South African money manager Daniel Malan’s call eight months ago on gold and the shares of large miner Barrick Gold is looking pretty darn good at the moment. Here's an update on how his thinking on the subject has evolved.

Having recently completed an extensive research effort on the subject, Daniel Malan of South Africa’s Perspective Investment Management explained to us at the end of last year [VII, December 30, 2018] why he was generally bullish on gold and specifically on the shares of giant mining company Barrick Gold. He saw in gold a reasonably reliable hedge against a significant equity-market decline, and saw Barrick – which was just closing on its acquisition of industry peer Randgold Resources – as uniquely well managed and well positioned to prosper in a rising gold-price environment. 

 

So far, so good. While equity markets have forged higher, heightened global macroeconomic uncertainty has translated into greater demand for gold, with spot prices increasing from $1,250 per ounce at the end of last year to around $1,500 today. Barrick’s share price – as tends to happen with gold miners – has risen even more rapidly, up more than 45% over the period to a recent $19.30.

 

While Malan has updated one key assumption on Barrick, his theses around gold and the company’s prospects remain fully intact. “When you draw out the time frame to what we actually use, we consider the increase in the gold price and in gold equities as really pretty marginal,” he says. “We’re seeing excess in equity markets, in bond markets and in obscure assets like bitcoin, and the outcome of excess at some point is that people flock to safe-haven assets like gold. That prices have moved a bit in the short term has had zero influence on our conviction in the investment case.” 

 

If anything, he says his confidence level in Barrick’s prospects has increased. Under CEO Mark Bristow, who had run Randgold prior to the merger, and Chairman John Thornton, the company has reduced the size of its board, decentralized top management and put priority on selling off higher-cost, non-core assets. Its joint venture with rival Newmont Mining, announced in March, combines each firm’s extensive Nevada mining operations and is an example, Malan says, of the new-found emphasis he believes top industry players are placing on supply discipline and cost efficiency.

 

In updating what he considers his “realistic” upside case for Barrick’s stock, he continues to assume a $1,700 gold price, 45% margins from earnings before interest and taxes, and a 20x exit price/earnings multiple.

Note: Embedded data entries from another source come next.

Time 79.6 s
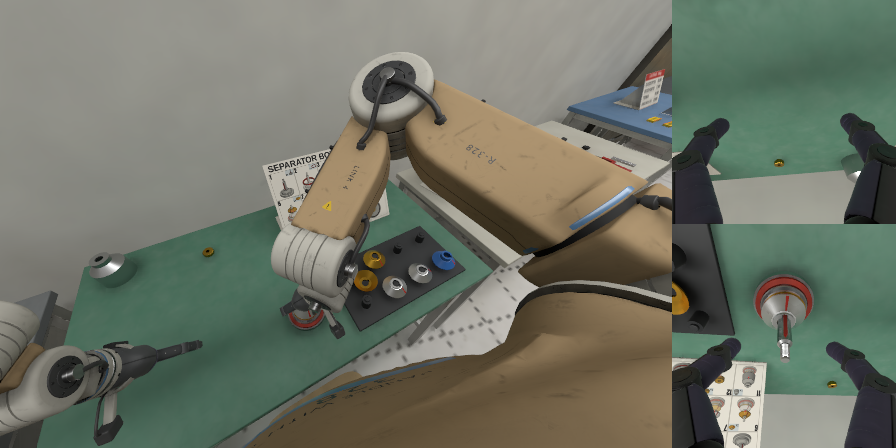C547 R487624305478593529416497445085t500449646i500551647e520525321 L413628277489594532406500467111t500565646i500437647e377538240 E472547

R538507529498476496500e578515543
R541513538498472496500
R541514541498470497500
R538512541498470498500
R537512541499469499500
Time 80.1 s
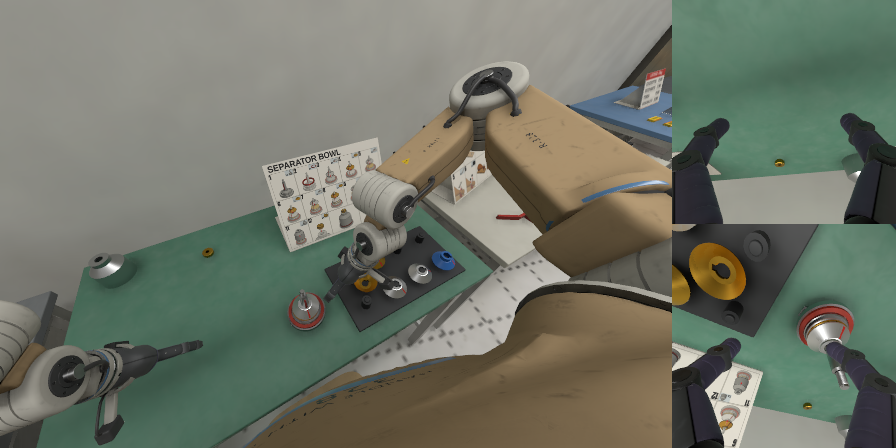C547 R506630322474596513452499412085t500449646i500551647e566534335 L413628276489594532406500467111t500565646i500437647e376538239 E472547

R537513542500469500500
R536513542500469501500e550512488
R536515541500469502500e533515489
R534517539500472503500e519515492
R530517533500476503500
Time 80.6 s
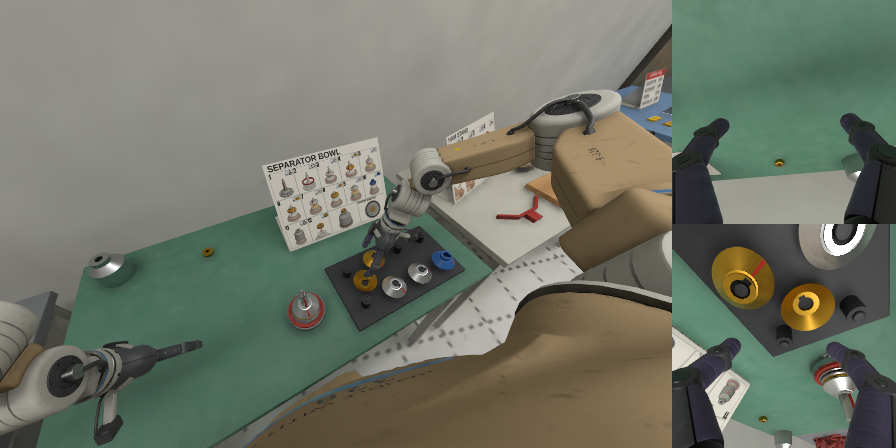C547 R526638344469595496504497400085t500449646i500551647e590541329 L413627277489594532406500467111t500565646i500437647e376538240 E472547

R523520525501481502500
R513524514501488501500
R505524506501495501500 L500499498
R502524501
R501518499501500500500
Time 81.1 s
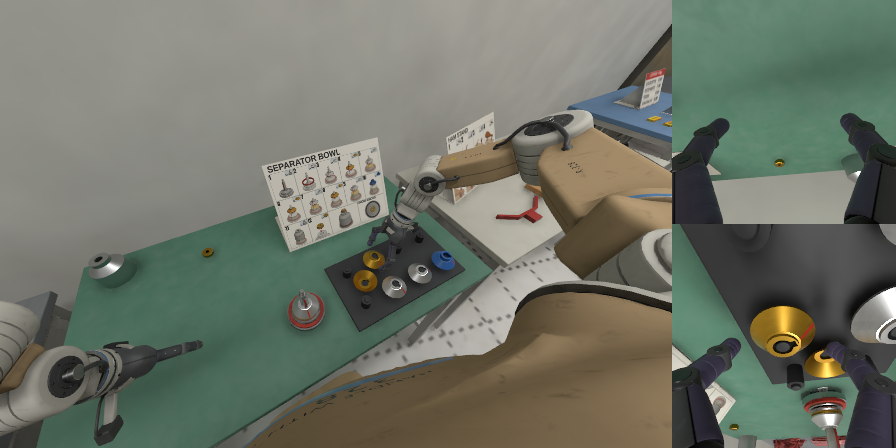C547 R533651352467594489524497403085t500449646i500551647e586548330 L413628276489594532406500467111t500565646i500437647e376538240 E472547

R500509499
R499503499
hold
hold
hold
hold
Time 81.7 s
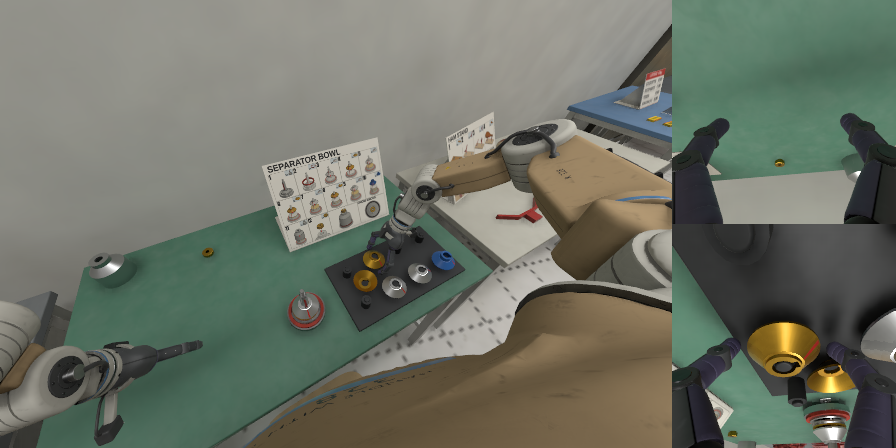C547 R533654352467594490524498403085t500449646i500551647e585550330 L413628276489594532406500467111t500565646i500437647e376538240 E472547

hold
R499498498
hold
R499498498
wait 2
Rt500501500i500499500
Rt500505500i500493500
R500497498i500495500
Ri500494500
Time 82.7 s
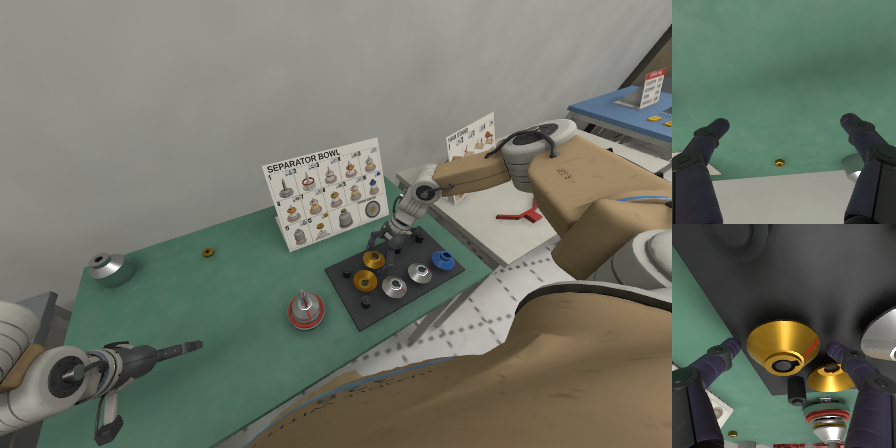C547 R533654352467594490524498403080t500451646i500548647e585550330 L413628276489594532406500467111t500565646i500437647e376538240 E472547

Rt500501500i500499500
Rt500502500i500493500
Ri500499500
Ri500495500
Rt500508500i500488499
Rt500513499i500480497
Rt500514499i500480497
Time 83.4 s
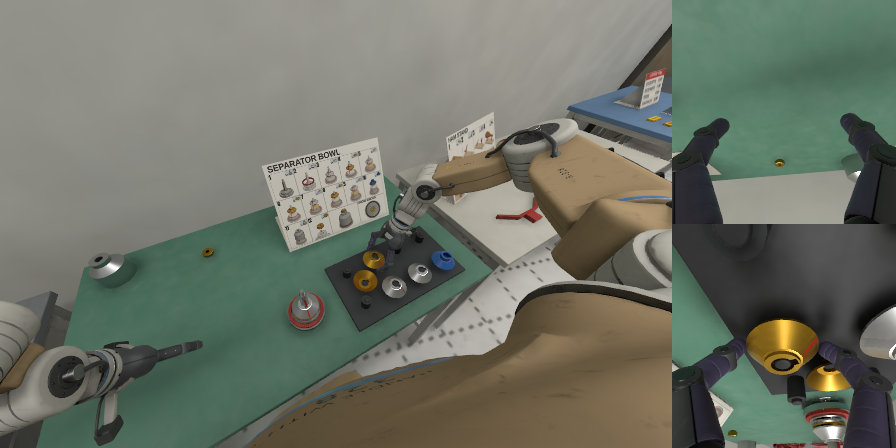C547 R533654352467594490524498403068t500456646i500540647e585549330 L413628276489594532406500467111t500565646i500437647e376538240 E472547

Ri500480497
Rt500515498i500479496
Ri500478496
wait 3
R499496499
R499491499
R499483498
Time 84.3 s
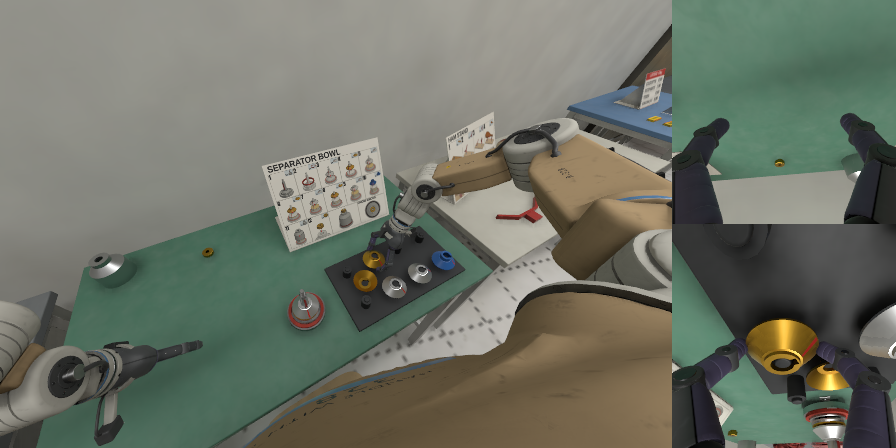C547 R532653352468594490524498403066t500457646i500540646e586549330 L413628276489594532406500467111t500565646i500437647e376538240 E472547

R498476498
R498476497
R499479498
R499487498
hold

He has, however, taken his annual production-growth estimate for the company down from 6% to zero, which he considers a conservative reflection of the age of some legacy Barrick mines and the company’s welcome move to pare high-cost assets. With those assumptions, the company's share price five years out would roughly double from today’s level. 

 

In his “wildly optimistic” case, if gold hit $3,000 per ounce, EBIT margins rose to 50% and the exit multiple hit 30x – where the stock has traded in the past – Barrick’s share price would exceed $100. “Unfortunately, geopolitical risks, equity and bond overvaluation, overall debt leverage and the level of short-termism exhibited by market participants has only increased,” he says. “We think it is still early days in this thesis.”